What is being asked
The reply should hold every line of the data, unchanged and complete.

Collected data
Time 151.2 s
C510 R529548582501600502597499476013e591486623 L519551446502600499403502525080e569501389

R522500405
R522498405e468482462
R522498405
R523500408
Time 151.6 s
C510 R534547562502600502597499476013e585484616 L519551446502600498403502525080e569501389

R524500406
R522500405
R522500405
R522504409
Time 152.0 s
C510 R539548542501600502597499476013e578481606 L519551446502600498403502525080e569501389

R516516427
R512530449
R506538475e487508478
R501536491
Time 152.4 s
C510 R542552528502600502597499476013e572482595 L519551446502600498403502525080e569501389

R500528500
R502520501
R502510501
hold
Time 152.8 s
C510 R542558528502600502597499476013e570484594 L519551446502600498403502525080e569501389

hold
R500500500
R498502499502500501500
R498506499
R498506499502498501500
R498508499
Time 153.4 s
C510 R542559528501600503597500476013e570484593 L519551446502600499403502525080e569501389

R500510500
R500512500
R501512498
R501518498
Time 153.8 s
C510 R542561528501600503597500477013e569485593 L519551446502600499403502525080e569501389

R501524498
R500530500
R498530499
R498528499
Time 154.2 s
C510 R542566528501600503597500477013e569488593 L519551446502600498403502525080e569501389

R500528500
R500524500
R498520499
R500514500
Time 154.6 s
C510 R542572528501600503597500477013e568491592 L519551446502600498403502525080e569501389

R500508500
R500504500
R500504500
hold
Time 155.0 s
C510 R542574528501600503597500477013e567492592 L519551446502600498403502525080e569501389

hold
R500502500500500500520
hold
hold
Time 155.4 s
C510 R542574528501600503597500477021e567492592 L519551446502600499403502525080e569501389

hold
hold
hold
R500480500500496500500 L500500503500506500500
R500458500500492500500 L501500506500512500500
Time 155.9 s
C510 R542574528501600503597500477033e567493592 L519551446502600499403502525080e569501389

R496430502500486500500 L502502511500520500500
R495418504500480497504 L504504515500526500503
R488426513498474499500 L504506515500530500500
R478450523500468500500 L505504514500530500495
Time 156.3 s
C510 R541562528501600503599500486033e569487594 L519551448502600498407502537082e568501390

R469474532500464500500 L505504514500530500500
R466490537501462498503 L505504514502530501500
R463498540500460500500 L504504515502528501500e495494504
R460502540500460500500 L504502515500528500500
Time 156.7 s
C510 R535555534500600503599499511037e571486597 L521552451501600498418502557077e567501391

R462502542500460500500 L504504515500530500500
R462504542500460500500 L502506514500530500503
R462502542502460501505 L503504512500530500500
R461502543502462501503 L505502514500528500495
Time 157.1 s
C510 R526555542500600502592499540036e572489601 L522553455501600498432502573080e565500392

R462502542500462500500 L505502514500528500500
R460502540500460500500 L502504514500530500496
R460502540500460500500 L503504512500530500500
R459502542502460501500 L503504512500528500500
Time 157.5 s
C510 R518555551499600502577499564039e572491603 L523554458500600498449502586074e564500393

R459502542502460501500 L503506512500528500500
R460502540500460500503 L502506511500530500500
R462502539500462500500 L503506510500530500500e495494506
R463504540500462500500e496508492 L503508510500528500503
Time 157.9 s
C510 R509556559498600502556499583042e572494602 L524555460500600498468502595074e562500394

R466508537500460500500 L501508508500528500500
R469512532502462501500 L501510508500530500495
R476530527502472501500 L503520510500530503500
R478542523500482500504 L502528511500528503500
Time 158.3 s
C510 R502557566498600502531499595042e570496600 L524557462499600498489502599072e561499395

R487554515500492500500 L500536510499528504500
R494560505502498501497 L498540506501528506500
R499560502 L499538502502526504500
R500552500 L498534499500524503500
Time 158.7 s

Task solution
Time 151.2 s
C510 R529548582501600502597499476013e591486623 L519551446502600499403502525080e569501389

R522500405
R522498405e468482462
R522498405
R523500408
Time 151.6 s
C510 R534547562502600502597499476013e585484616 L519551446502600498403502525080e569501389

R524500406
R522500405
R522500405
R522504409
Time 152.0 s
C510 R539548542501600502597499476013e578481606 L519551446502600498403502525080e569501389

R516516427
R512530449
R506538475e487508478
R501536491
Time 152.4 s
C510 R542552528502600502597499476013e572482595 L519551446502600498403502525080e569501389

R500528500
R502520501
R502510501
hold
Time 152.8 s
C510 R542558528502600502597499476013e570484594 L519551446502600498403502525080e569501389

hold
R500500500
R498502499502500501500
R498506499
R498506499502498501500
R498508499
Time 153.4 s
C510 R542559528501600503597500476013e570484593 L519551446502600499403502525080e569501389

R500510500
R500512500
R501512498
R501518498
Time 153.8 s
C510 R542561528501600503597500477013e569485593 L519551446502600499403502525080e569501389

R501524498
R500530500
R498530499
R498528499
Time 154.2 s
C510 R542566528501600503597500477013e569488593 L519551446502600498403502525080e569501389

R500528500
R500524500
R498520499
R500514500
Time 154.6 s
C510 R542572528501600503597500477013e568491592 L519551446502600498403502525080e569501389

R500508500
R500504500
R500504500
hold
Time 155.0 s
C510 R542574528501600503597500477013e567492592 L519551446502600498403502525080e569501389

hold
R500502500500500500520
hold
hold
Time 155.4 s
C510 R542574528501600503597500477021e567492592 L519551446502600499403502525080e569501389

hold
hold
hold
R500480500500496500500 L500500503500506500500
R500458500500492500500 L501500506500512500500
Time 155.9 s
C510 R542574528501600503597500477033e567493592 L519551446502600499403502525080e569501389

R496430502500486500500 L502502511500520500500
R495418504500480497504 L504504515500526500503
R488426513498474499500 L504506515500530500500
R478450523500468500500 L505504514500530500495
Time 156.3 s
C510 R541562528501600503599500486033e569487594 L519551448502600498407502537082e568501390

R469474532500464500500 L505504514500530500500
R466490537501462498503 L505504514502530501500
R463498540500460500500 L504504515502528501500e495494504
R460502540500460500500 L504502515500528500500
Time 156.7 s
C510 R535555534500600503599499511037e571486597 L521552451501600498418502557077e567501391

R462502542500460500500 L504504515500530500500
R462504542500460500500 L502506514500530500503
R462502542502460501505 L503504512500530500500
R461502543502462501503 L505502514500528500495
Time 157.1 s
C510 R526555542500600502592499540036e572489601 L522553455501600498432502573080e565500392

R462502542500462500500 L505502514500528500500
R460502540500460500500 L502504514500530500496
R460502540500460500500 L503504512500530500500
R459502542502460501500 L503504512500528500500
Time 157.5 s
C510 R518555551499600502577499564039e572491603 L523554458500600498449502586074e564500393

R459502542502460501500 L503506512500528500500
R460502540500460500503 L502506511500530500500
R462502539500462500500 L503506510500530500500e495494506
R463504540500462500500e496508492 L503508510500528500503
Time 157.9 s
C510 R509556559498600502556499583042e572494602 L524555460500600498468502595074e562500394

R466508537500460500500 L501508508500528500500
R469512532502462501500 L501510508500530500495
R476530527502472501500 L503520510500530503500
R478542523500482500504 L502528511500528503500
Time 158.3 s
C510 R502557566498600502531499595042e570496600 L524557462499600498489502599072e561499395

R487554515500492500500 L500536510499528504500
R494560505502498501497 L498540506501528506500
R499560502 L499538502502526504500
R500552500 L498534499500524503500
Time 158.7 s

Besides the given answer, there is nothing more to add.